As described above, by using the light emitting element drive circuit according to the present invention, the LD drive circuit of the optical transmitter for an optical digital transmission system can provide stable light emission intensity even when the "low" code is continuous. It is possible to obtain. That is, by applying the LD drive circuit according to the present invention, the optical output intensity of the optical transmitter performing the optical digital transmission is stabilized, and the pattern dependence of the amplitude deterioration in the receiving circuit can be reduced. Since the deterioration of the reception sensitivity is improved in this way, the level difference between transmission and reception can be increased, and the transmission distance can be lengthened. In particular, ATM (Asynchronous Transfer M
ode) and PDS (Passive Double Star) transmission system.

[Brief description of the drawings]

FIG. 1 is a block diagram showing a basic configuration of a light emitting element drive circuit according to the present invention.

FIG. 2 is a waveform chart illustrating the operation principle of the LD drive circuit according to the present invention.

FIG. 3 is a block diagram showing a basic configuration of the present invention corresponding to claim 1;

FIG. 4 is a circuit diagram specifically showing the contents of a sample and hold circuit in the circuit configuration of FIG. 3;

FIG. 5 is a waveform chart for explaining the operation of the circuit shown in FIG. 4;
(A) is an input data waveform diagram, (b) is a waveform diagram showing a relationship between a monitor current, a peak detection voltage, and a power control voltage, and (c) is a waveform diagram showing an optical output.

FIG. 6 is a circuit diagram showing an embodiment corresponding to claim 2;

FIG. 7 is a waveform chart for explaining an operation corresponding to claim 2;

FIG. 8 is a waveform chart showing the operation principle of the LD drive circuit.

FIG. 9 is a block diagram of a conventional LD drive circuit.

FIG. 10 is a waveform chart for explaining a problem of the conventional circuit.

[Explanation of symbols]

 DESCRIPTION OF SYMBOLS 1 ... Laser diode (LD) 2 ... Monitor photodiode (MPD) 3 ... LD drive current control circuit 4 ... Current / voltage (I / V) conversion circuit 5 ... Level detection circuit 6 ... Sample & hold circuit 7 ... Peak detection Circuit 8 ... Differential amplifier circuit 9 ... D-flip-flop 10 ... Sampling switch 11 ... Hold capacity 12 ... Discharge resistor 13 ... Discharge resistor

Claims (2)

[Claims] An optical transmission circuit for converting an electric signal corresponding to a transmission code into an optical signal and transmitting the optical signal, a light emitting element for performing electric / optical conversion by current control, and a light emitting intensity of the light emitting element.

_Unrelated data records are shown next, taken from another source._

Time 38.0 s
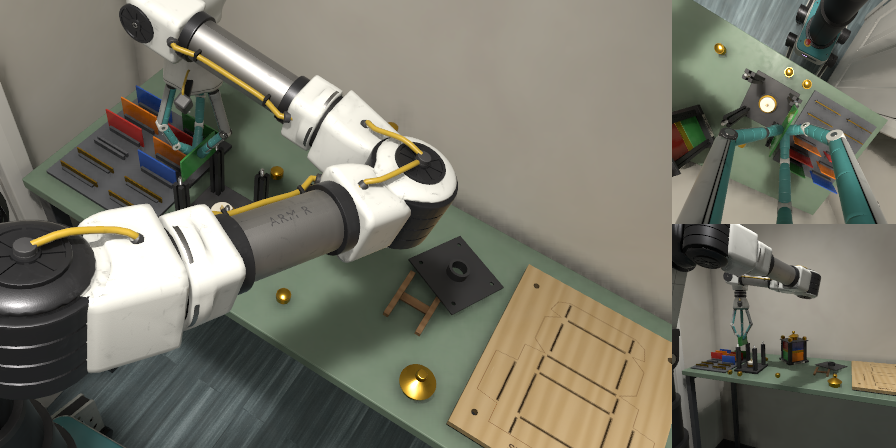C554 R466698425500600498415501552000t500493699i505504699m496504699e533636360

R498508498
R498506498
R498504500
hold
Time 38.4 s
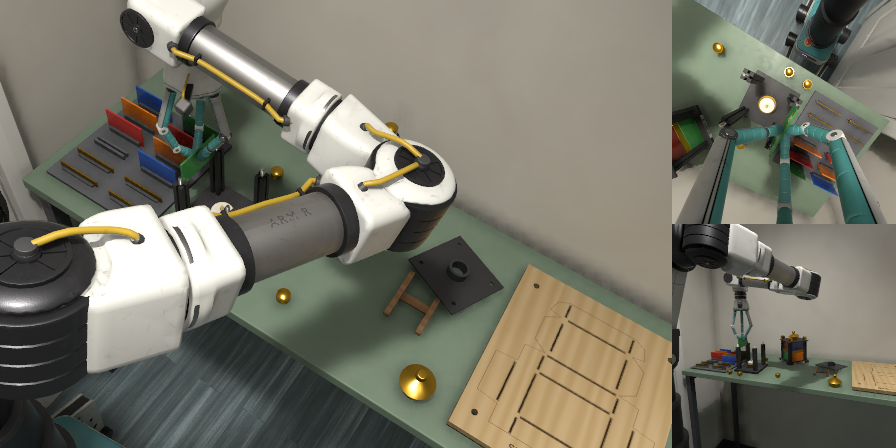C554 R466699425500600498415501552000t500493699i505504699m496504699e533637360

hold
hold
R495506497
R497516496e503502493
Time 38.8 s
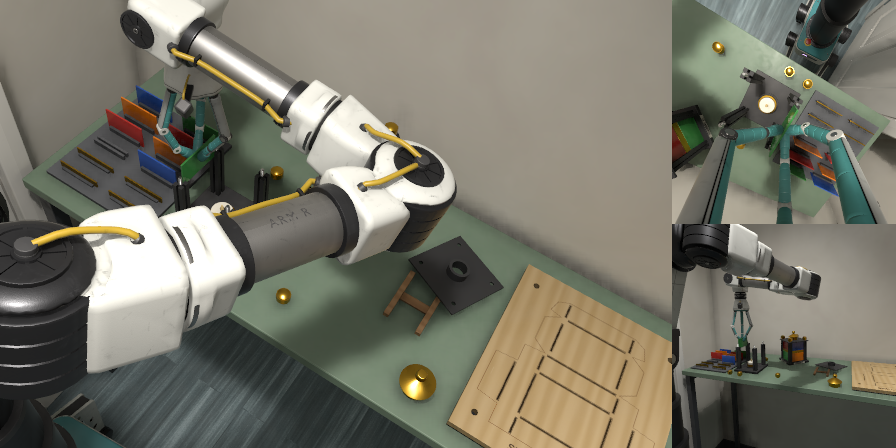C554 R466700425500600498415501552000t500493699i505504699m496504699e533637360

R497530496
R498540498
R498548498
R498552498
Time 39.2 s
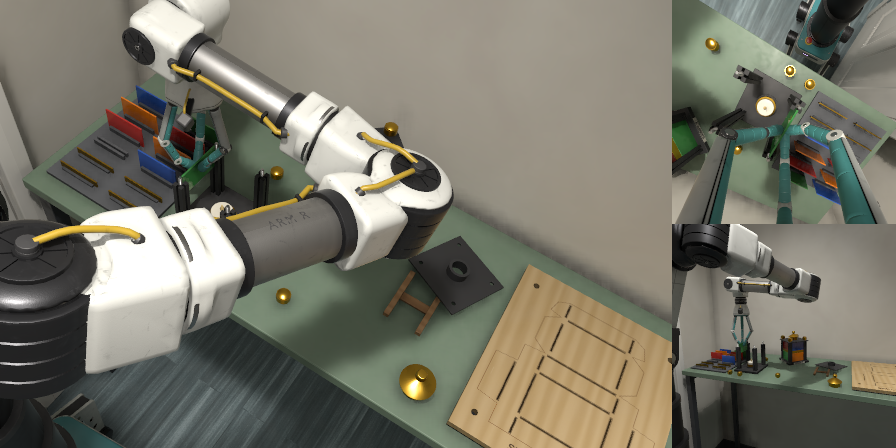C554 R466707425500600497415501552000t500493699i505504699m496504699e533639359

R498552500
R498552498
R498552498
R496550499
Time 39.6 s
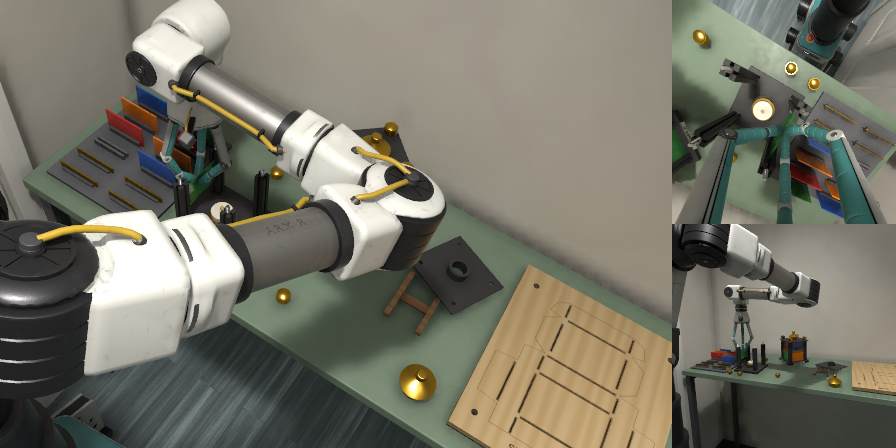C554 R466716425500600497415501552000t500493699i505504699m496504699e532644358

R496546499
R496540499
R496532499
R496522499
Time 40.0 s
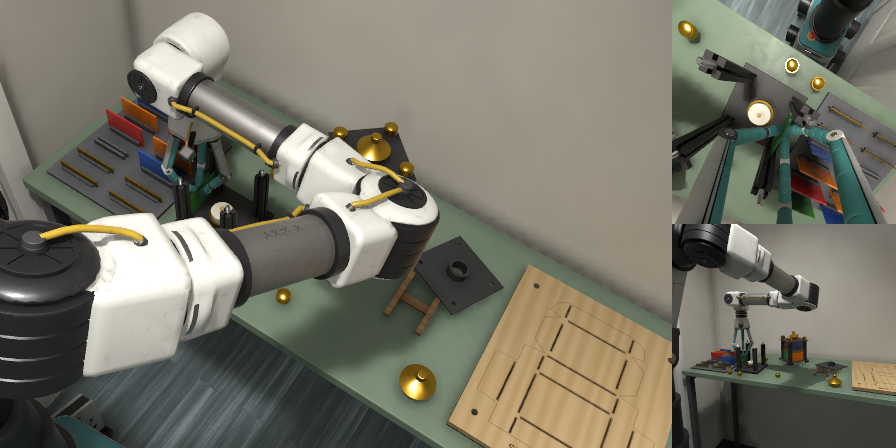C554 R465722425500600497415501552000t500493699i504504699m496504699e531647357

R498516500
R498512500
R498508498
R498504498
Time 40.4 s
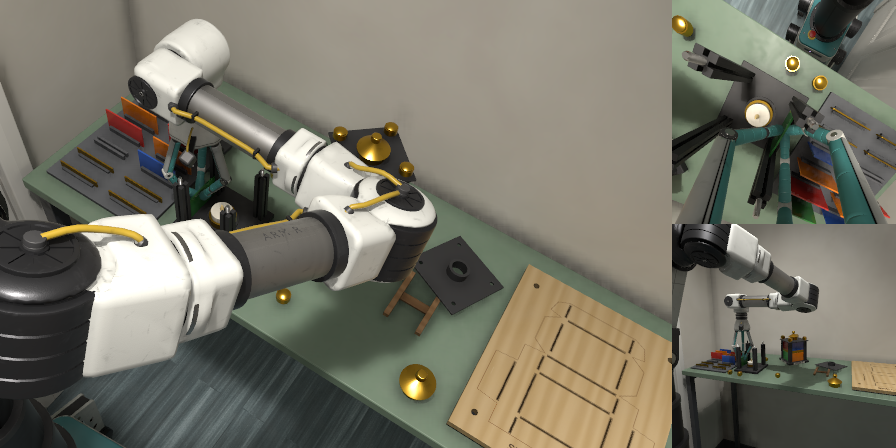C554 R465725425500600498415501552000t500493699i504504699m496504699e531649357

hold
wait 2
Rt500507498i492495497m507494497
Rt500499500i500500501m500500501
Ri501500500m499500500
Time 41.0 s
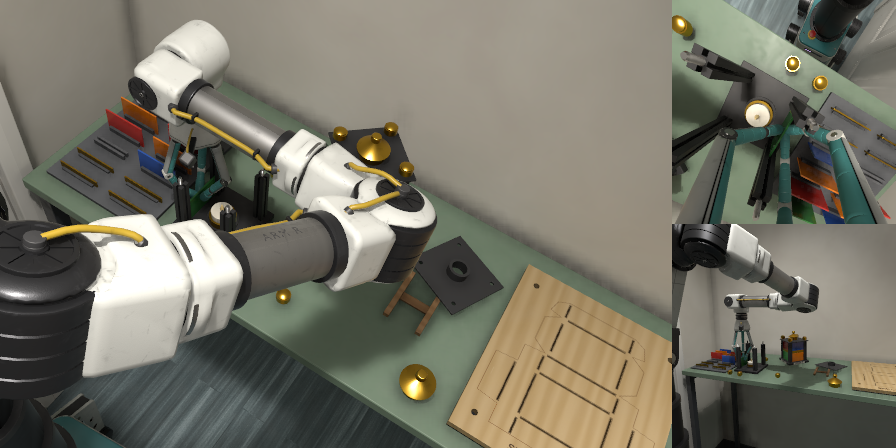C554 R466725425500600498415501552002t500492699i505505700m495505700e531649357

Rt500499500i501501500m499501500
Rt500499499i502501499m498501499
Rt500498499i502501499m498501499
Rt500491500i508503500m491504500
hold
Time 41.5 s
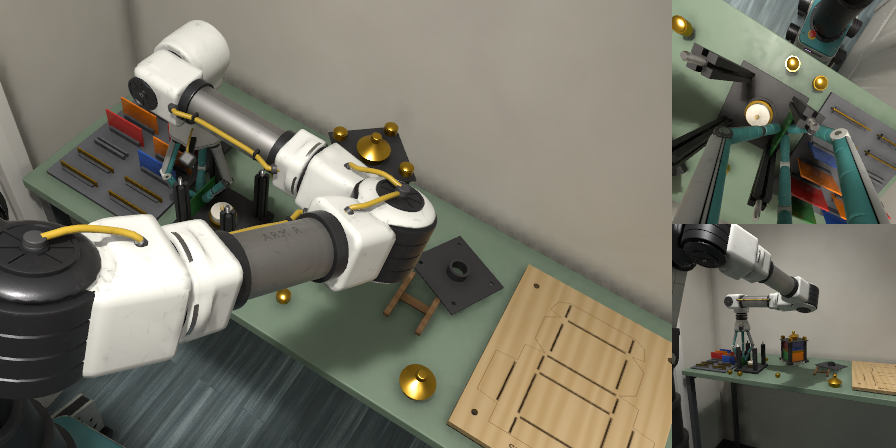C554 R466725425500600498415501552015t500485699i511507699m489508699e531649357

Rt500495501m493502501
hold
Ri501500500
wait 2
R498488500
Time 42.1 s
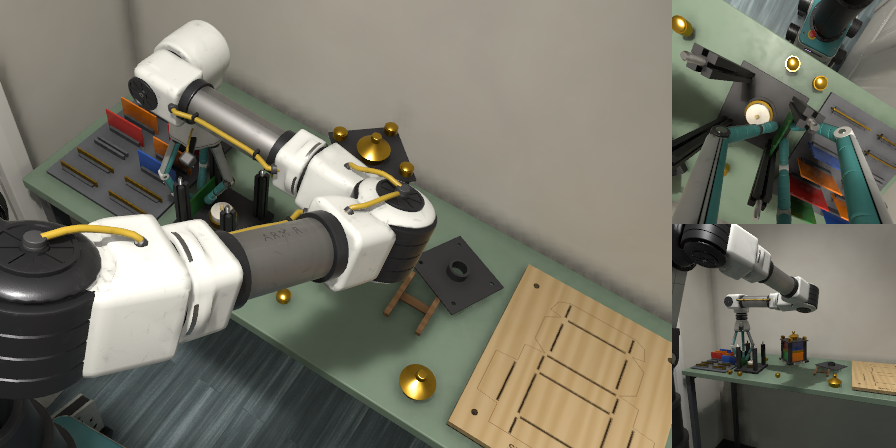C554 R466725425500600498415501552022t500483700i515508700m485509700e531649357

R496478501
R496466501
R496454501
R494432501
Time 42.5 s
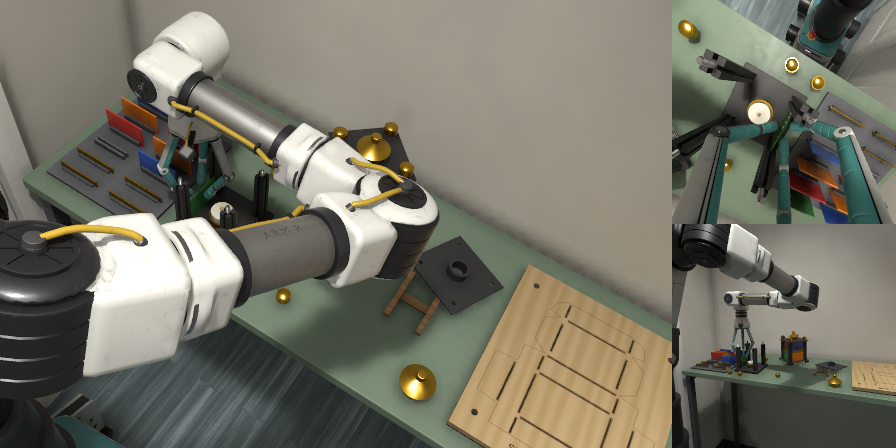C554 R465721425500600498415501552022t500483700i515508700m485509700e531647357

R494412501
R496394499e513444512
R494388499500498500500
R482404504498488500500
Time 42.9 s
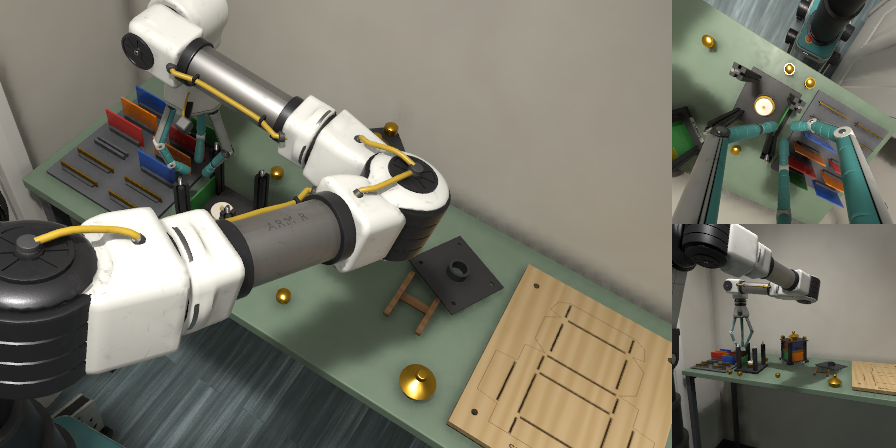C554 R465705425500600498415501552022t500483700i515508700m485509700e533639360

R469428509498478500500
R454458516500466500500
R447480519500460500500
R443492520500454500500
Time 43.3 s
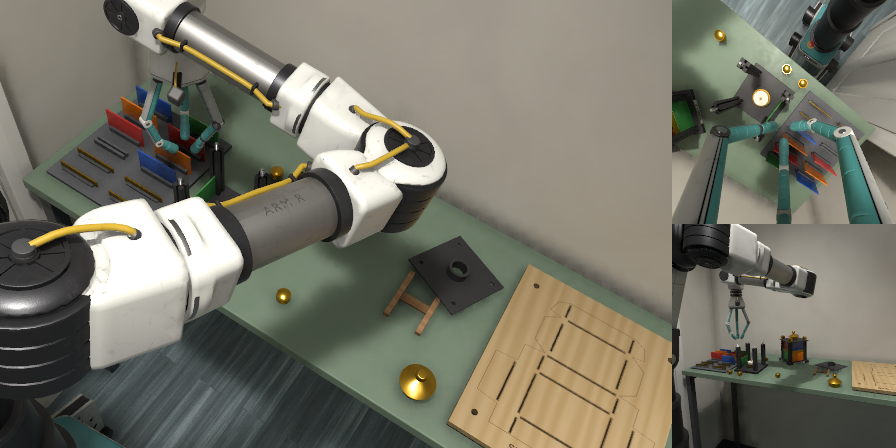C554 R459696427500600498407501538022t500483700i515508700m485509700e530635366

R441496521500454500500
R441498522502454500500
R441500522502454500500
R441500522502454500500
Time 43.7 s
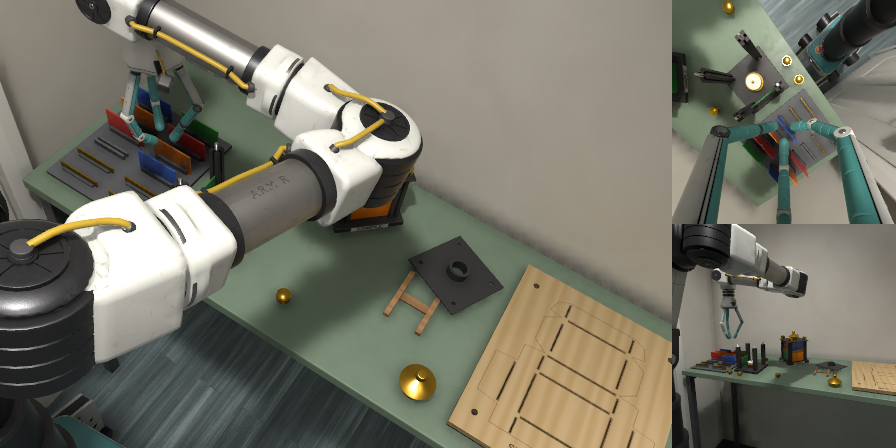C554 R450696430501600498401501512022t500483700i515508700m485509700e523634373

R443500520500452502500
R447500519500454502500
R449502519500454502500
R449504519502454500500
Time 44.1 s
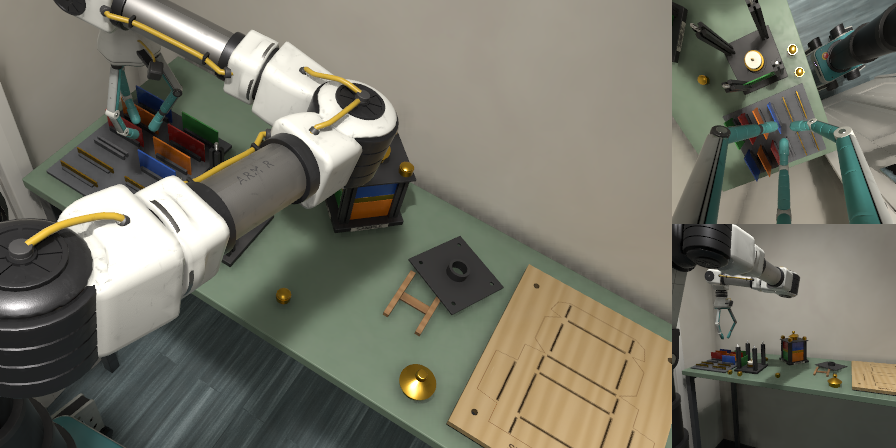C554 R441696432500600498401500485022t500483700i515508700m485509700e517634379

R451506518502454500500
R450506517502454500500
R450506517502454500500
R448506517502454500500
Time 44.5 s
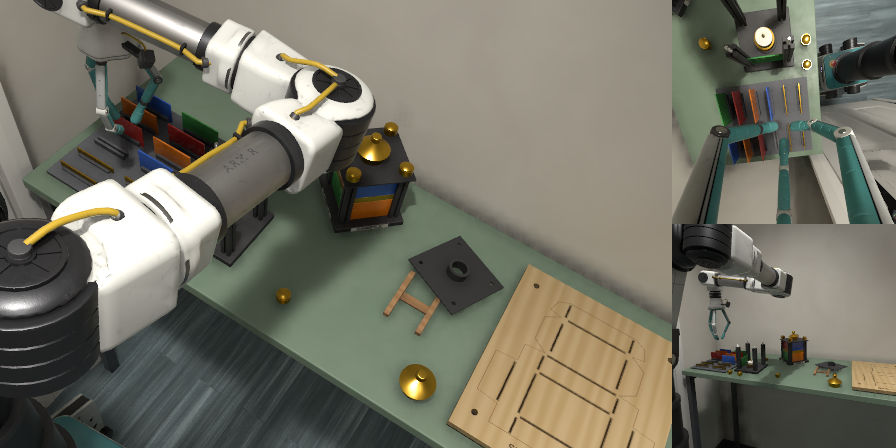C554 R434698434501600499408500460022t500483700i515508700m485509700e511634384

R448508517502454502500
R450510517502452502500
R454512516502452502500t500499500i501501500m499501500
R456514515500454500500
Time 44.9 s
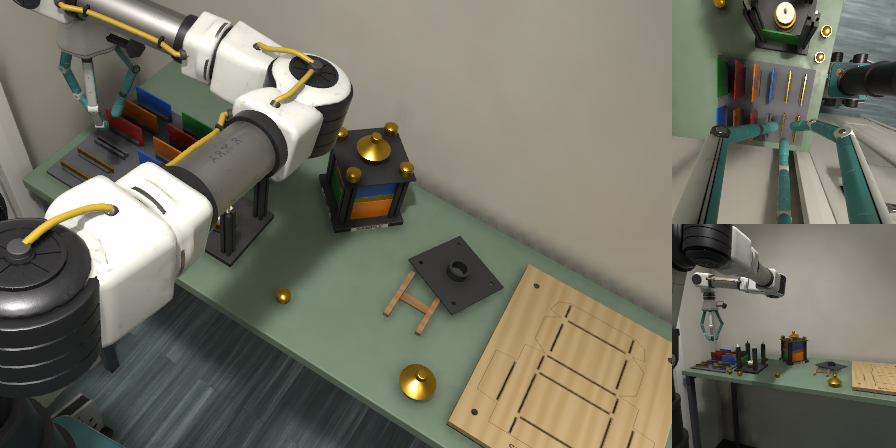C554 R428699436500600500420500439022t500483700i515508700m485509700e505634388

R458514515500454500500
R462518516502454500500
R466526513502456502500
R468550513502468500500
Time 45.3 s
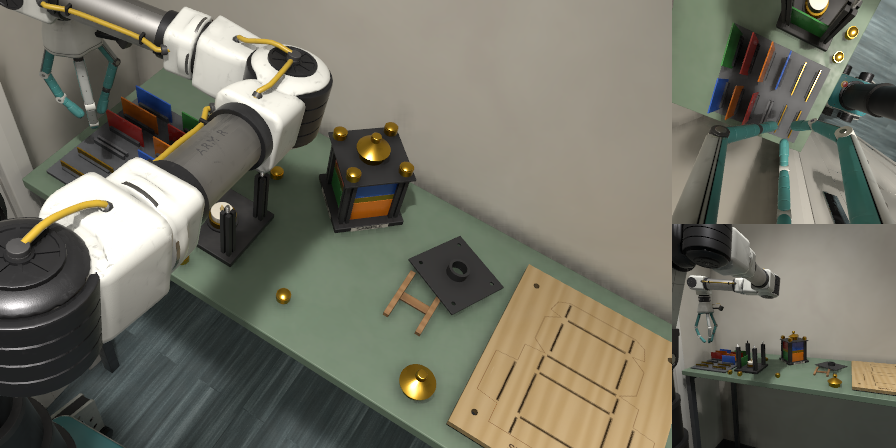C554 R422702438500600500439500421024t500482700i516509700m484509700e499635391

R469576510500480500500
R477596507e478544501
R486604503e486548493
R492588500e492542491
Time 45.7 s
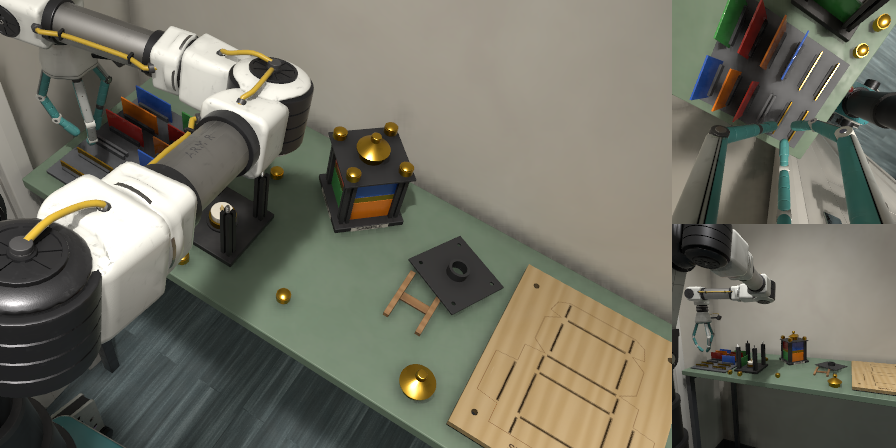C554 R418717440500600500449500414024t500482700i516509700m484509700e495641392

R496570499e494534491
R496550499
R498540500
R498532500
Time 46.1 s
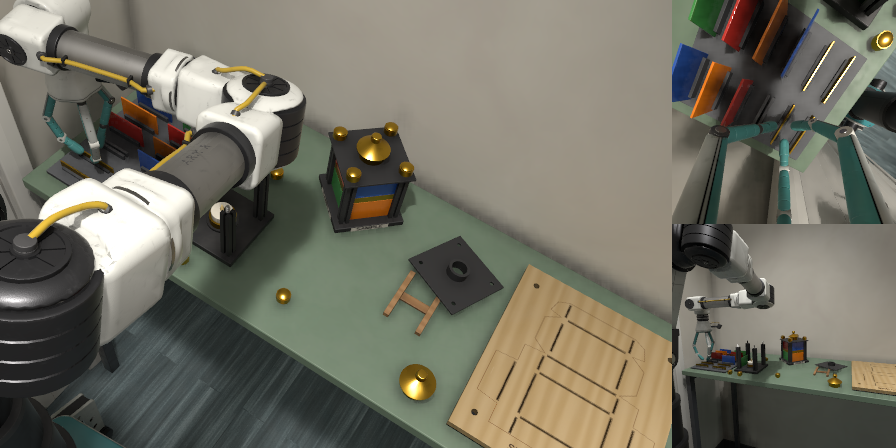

A light emitting element driving circuit comprising: a light receiving element that monitors and converts the signal into an electric signal; and a drive circuit that receives the monitored electric signal as input and controls a current that drives the light emitting element. A light-emitting element drive circuit, wherein a sample-and-hold circuit for sending the result of sampling and holding an electric signal from the light-receiving element whose emission intensity is monitored by the transmission code and holding the result to the drive circuit is connected to the drive circuit. . 2. The light emitting element driving circuit according to claim 1, wherein a discharging element is connected to the sample and hold circuit.